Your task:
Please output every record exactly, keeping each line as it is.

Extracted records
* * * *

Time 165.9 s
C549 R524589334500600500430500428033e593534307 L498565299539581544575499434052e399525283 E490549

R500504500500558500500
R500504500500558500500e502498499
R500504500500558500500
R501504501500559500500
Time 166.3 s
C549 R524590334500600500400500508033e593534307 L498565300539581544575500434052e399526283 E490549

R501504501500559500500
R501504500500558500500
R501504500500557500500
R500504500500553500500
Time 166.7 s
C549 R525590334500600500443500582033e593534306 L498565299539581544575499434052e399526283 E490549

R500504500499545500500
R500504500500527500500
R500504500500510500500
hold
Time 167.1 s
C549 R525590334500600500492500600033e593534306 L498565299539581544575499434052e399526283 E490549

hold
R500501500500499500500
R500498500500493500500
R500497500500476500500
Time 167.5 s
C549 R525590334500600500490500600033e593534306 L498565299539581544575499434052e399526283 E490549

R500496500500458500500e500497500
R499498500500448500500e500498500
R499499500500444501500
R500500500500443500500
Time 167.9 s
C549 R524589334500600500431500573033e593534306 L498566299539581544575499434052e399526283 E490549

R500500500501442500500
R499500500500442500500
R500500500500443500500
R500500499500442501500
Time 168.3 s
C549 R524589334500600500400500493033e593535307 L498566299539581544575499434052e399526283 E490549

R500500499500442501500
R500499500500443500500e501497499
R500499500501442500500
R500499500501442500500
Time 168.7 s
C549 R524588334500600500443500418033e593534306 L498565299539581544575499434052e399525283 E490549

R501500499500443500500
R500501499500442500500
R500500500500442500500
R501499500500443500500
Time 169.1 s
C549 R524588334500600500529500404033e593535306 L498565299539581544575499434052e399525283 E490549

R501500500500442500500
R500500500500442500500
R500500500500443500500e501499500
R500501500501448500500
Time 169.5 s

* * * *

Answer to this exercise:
Time 165.9 s
C549 R524589334500600500430500428033e593534307 L498565299539581544575499434052e399525283 E490549

R500504500500558500500
R500504500500558500500e502498499
R500504500500558500500
R501504501500559500500
Time 166.3 s
C549 R524590334500600500400500508033e593534307 L498565300539581544575500434052e399526283 E490549

R501504501500559500500
R501504500500558500500
R501504500500557500500
R500504500500553500500
Time 166.7 s
C549 R525590334500600500443500582033e593534306 L498565299539581544575499434052e399526283 E490549

R500504500499545500500
R500504500500527500500
R500504500500510500500
hold
Time 167.1 s
C549 R525590334500600500492500600033e593534306 L498565299539581544575499434052e399526283 E490549

hold
R500501500500499500500
R500498500500493500500
R500497500500476500500
Time 167.5 s
C549 R525590334500600500490500600033e593534306 L498565299539581544575499434052e399526283 E490549

R500496500500458500500e500497500
R499498500500448500500e500498500
R499499500500444501500
R500500500500443500500
Time 167.9 s
C549 R524589334500600500431500573033e593534306 L498566299539581544575499434052e399526283 E490549

R500500500501442500500
R499500500500442500500
R500500500500443500500
R500500499500442501500
Time 168.3 s
C549 R524589334500600500400500493033e593535307 L498566299539581544575499434052e399526283 E490549

R500500499500442501500
R500499500500443500500e501497499
R500499500501442500500
R500499500501442500500
Time 168.7 s
C549 R524588334500600500443500418033e593534306 L498565299539581544575499434052e399525283 E490549

R501500499500443500500
R500501499500442500500
R500500500500442500500
R501499500500443500500
Time 169.1 s
C549 R524588334500600500529500404033e593535306 L498565299539581544575499434052e399525283 E490549

R501500500500442500500
R500500500500442500500
R500500500500443500500e501499500
R500501500501448500500
Time 169.5 s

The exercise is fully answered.